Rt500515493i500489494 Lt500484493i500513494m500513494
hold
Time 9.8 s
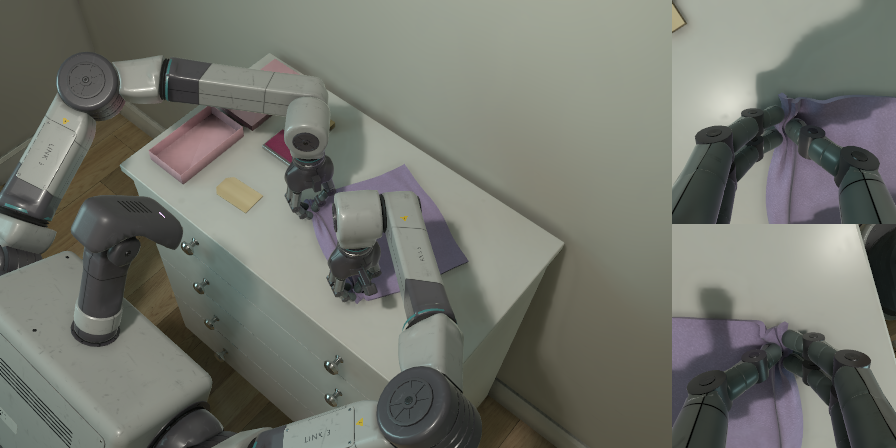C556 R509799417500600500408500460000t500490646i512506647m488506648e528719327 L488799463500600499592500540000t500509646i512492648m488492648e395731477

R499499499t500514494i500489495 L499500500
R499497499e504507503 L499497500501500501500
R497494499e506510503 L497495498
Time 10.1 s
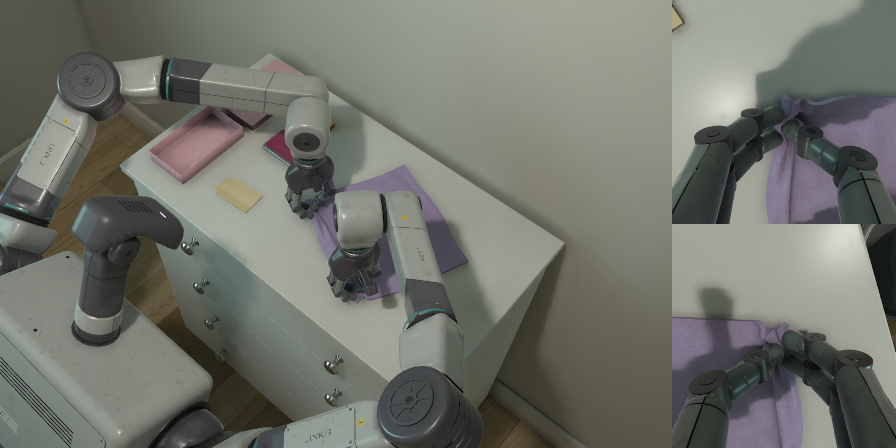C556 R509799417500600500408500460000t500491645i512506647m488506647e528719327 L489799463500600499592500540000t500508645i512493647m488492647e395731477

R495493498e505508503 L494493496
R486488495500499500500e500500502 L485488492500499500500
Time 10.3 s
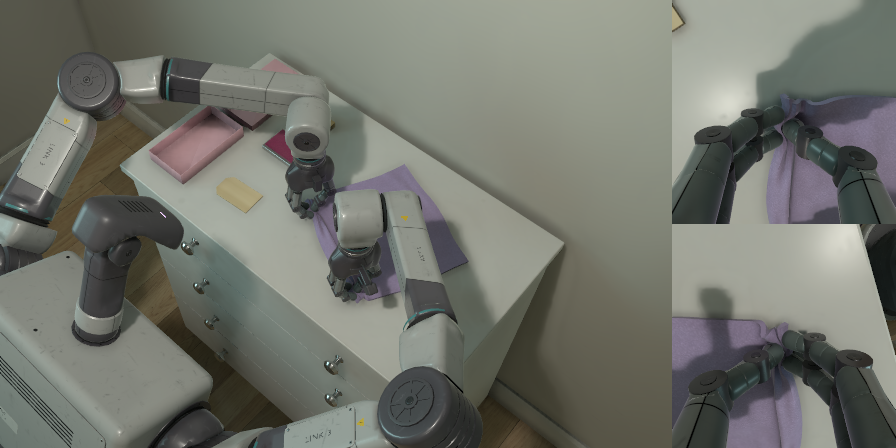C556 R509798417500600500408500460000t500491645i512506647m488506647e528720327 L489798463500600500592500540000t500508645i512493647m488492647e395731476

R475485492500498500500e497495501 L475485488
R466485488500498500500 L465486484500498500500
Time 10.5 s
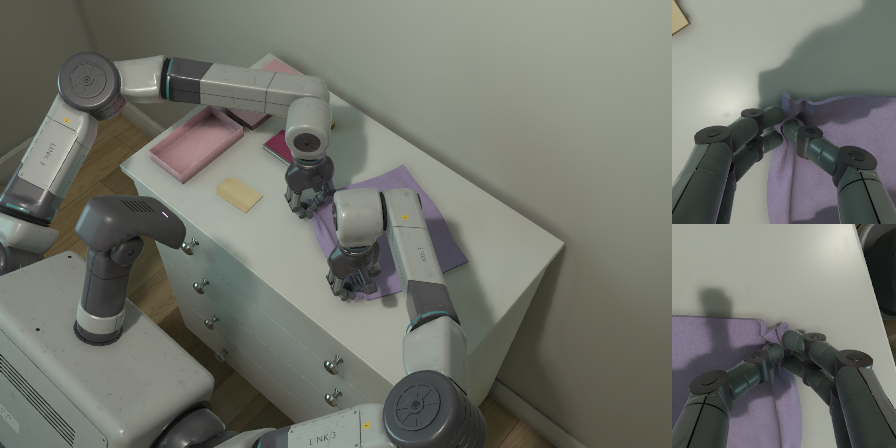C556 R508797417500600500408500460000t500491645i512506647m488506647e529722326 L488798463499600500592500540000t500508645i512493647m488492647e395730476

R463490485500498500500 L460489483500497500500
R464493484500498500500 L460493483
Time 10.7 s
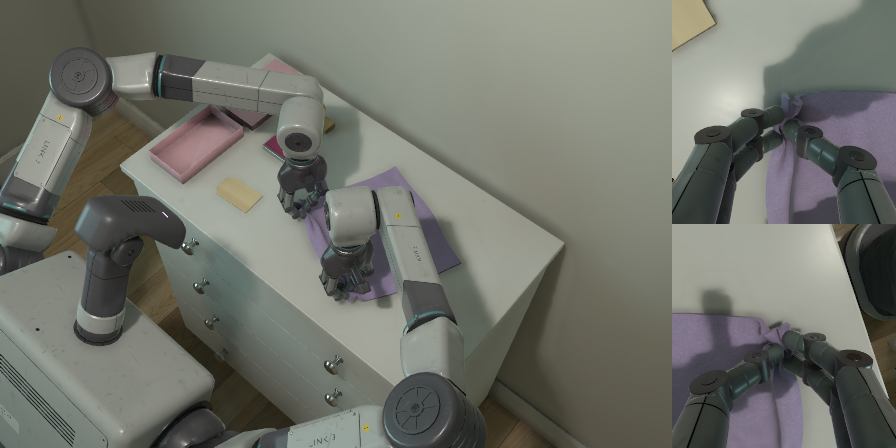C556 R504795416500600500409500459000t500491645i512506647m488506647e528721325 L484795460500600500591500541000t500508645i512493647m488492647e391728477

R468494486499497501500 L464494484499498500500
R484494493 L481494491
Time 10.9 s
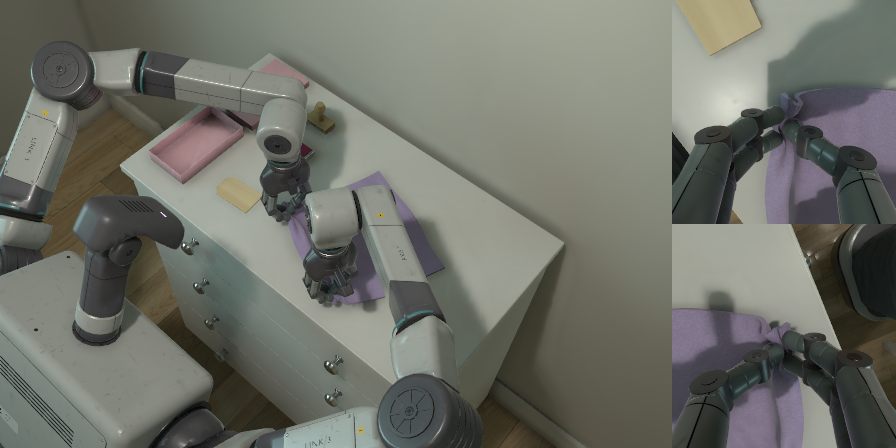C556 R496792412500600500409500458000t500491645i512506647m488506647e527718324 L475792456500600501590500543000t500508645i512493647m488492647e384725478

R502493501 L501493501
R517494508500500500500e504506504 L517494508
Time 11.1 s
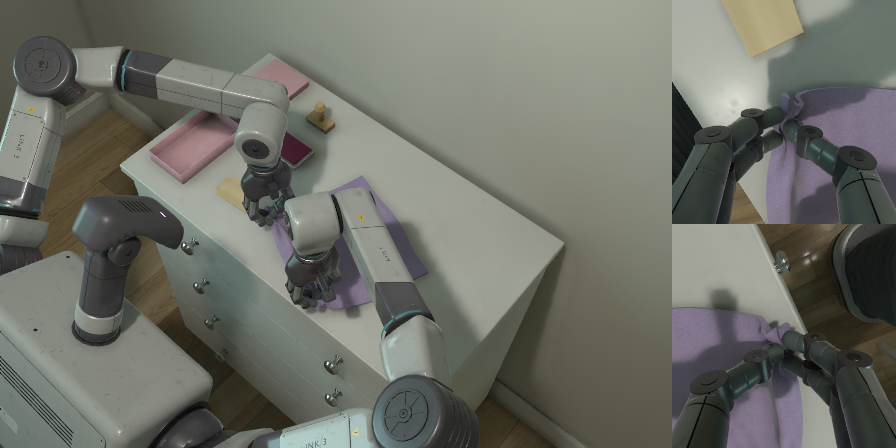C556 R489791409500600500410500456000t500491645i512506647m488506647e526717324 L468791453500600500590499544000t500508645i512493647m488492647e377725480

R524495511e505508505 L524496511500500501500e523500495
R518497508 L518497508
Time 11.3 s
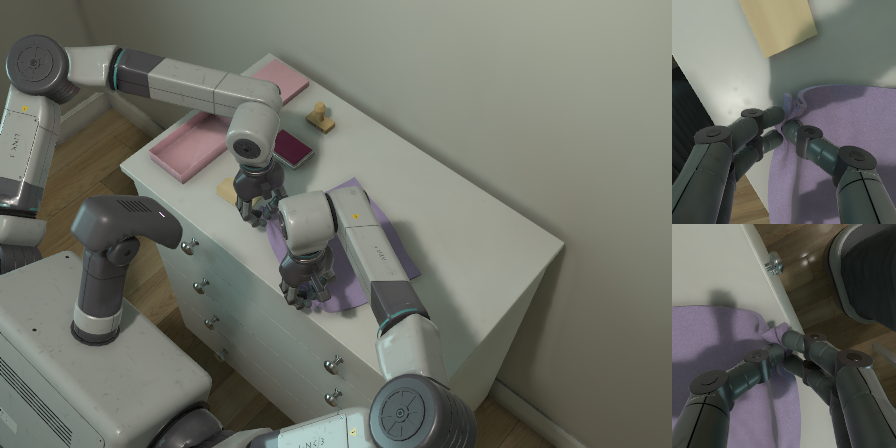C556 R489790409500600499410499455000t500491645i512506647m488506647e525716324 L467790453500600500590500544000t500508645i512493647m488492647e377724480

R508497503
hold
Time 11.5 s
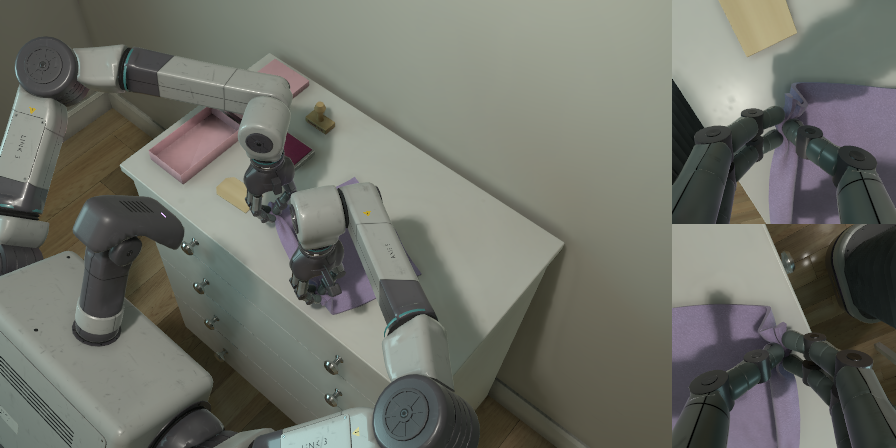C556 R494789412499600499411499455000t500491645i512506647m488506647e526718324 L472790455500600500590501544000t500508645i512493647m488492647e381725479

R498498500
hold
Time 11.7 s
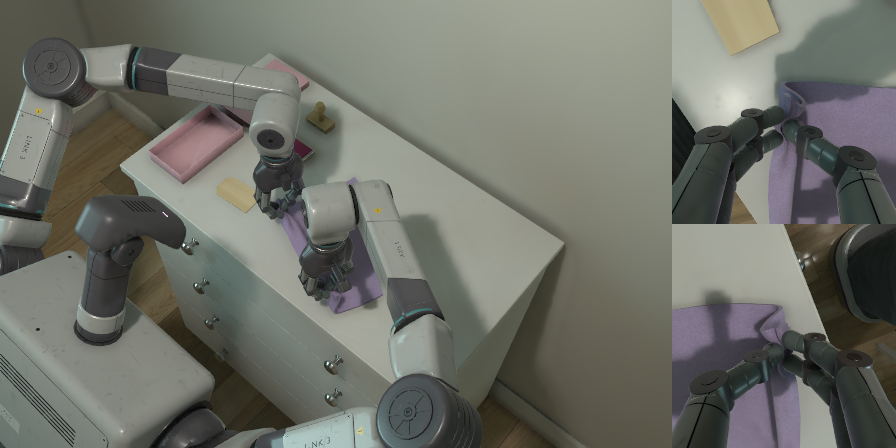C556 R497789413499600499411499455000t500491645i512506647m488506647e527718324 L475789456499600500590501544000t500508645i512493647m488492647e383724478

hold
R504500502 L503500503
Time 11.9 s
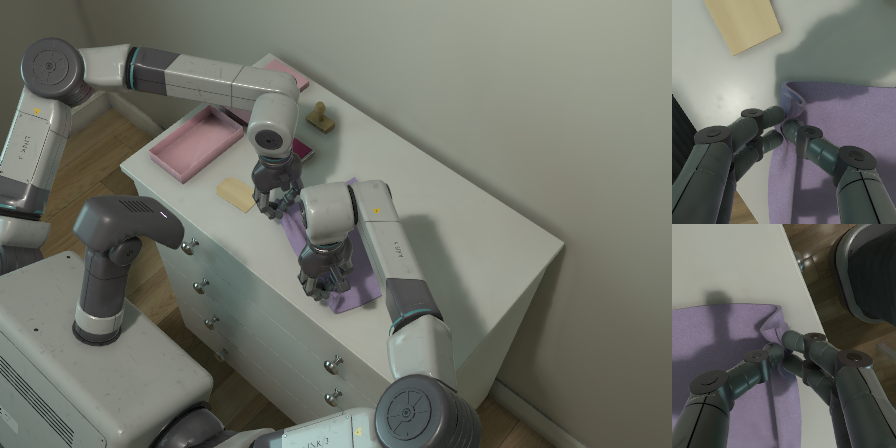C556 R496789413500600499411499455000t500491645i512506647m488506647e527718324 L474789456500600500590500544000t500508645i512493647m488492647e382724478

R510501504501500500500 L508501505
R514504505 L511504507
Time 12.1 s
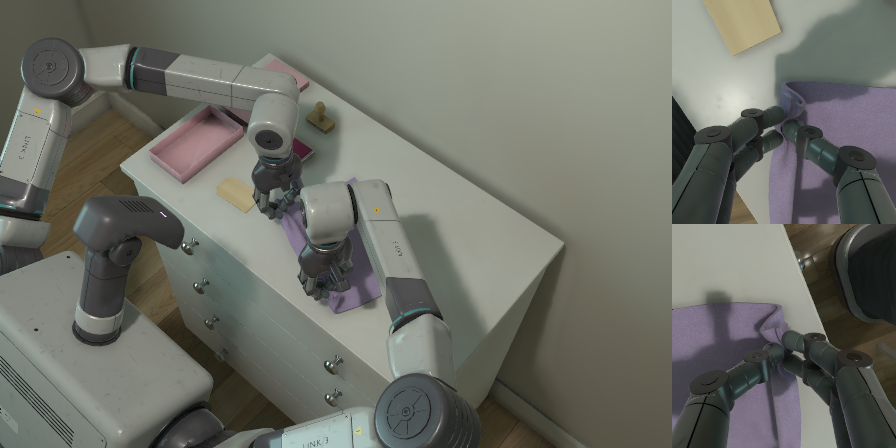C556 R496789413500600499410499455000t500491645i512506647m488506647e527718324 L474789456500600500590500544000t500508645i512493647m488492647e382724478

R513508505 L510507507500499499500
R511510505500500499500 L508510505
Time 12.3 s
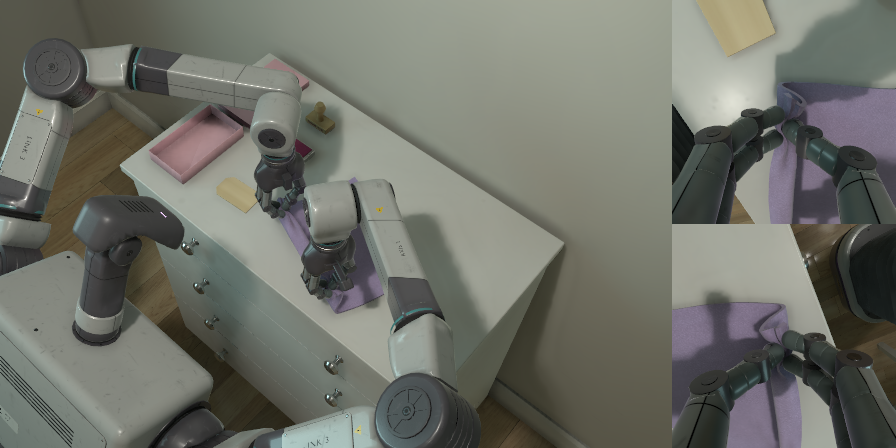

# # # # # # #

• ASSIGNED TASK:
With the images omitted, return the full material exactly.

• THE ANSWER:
Rt500515493i500489494 Lt500484493i500513494m500513494
hold
Time 9.8 s
C556 R509799417500600500408500460000t500490646i512506647m488506648e528719327 L488799463500600499592500540000t500509646i512492648m488492648e395731477

R499499499t500514494i500489495 L499500500
R499497499e504507503 L499497500501500501500
R497494499e506510503 L497495498
Time 10.1 s
C556 R509799417500600500408500460000t500491645i512506647m488506647e528719327 L489799463500600499592500540000t500508645i512493647m488492647e395731477

R495493498e505508503 L494493496
R486488495500499500500e500500502 L485488492500499500500
Time 10.3 s
C556 R509798417500600500408500460000t500491645i512506647m488506647e528720327 L489798463500600500592500540000t500508645i512493647m488492647e395731476

R475485492500498500500e497495501 L475485488
R466485488500498500500 L465486484500498500500
Time 10.5 s
C556 R508797417500600500408500460000t500491645i512506647m488506647e529722326 L488798463499600500592500540000t500508645i512493647m488492647e395730476

R463490485500498500500 L460489483500497500500
R464493484500498500500 L460493483
Time 10.7 s
C556 R504795416500600500409500459000t500491645i512506647m488506647e528721325 L484795460500600500591500541000t500508645i512493647m488492647e391728477

R468494486499497501500 L464494484499498500500
R484494493 L481494491
Time 10.9 s
C556 R496792412500600500409500458000t500491645i512506647m488506647e527718324 L475792456500600501590500543000t500508645i512493647m488492647e384725478

R502493501 L501493501
R517494508500500500500e504506504 L517494508
Time 11.1 s
C556 R489791409500600500410500456000t500491645i512506647m488506647e526717324 L468791453500600500590499544000t500508645i512493647m488492647e377725480

R524495511e505508505 L524496511500500501500e523500495
R518497508 L518497508
Time 11.3 s
C556 R489790409500600499410499455000t500491645i512506647m488506647e525716324 L467790453500600500590500544000t500508645i512493647m488492647e377724480

R508497503
hold
Time 11.5 s
C556 R494789412499600499411499455000t500491645i512506647m488506647e526718324 L472790455500600500590501544000t500508645i512493647m488492647e381725479

R498498500
hold
Time 11.7 s
C556 R497789413499600499411499455000t500491645i512506647m488506647e527718324 L475789456499600500590501544000t500508645i512493647m488492647e383724478

hold
R504500502 L503500503
Time 11.9 s
C556 R496789413500600499411499455000t500491645i512506647m488506647e527718324 L474789456500600500590500544000t500508645i512493647m488492647e382724478

R510501504501500500500 L508501505
R514504505 L511504507
Time 12.1 s
C556 R496789413500600499410499455000t500491645i512506647m488506647e527718324 L474789456500600500590500544000t500508645i512493647m488492647e382724478

R513508505 L510507507500499499500
R511510505500500499500 L508510505
Time 12.3 s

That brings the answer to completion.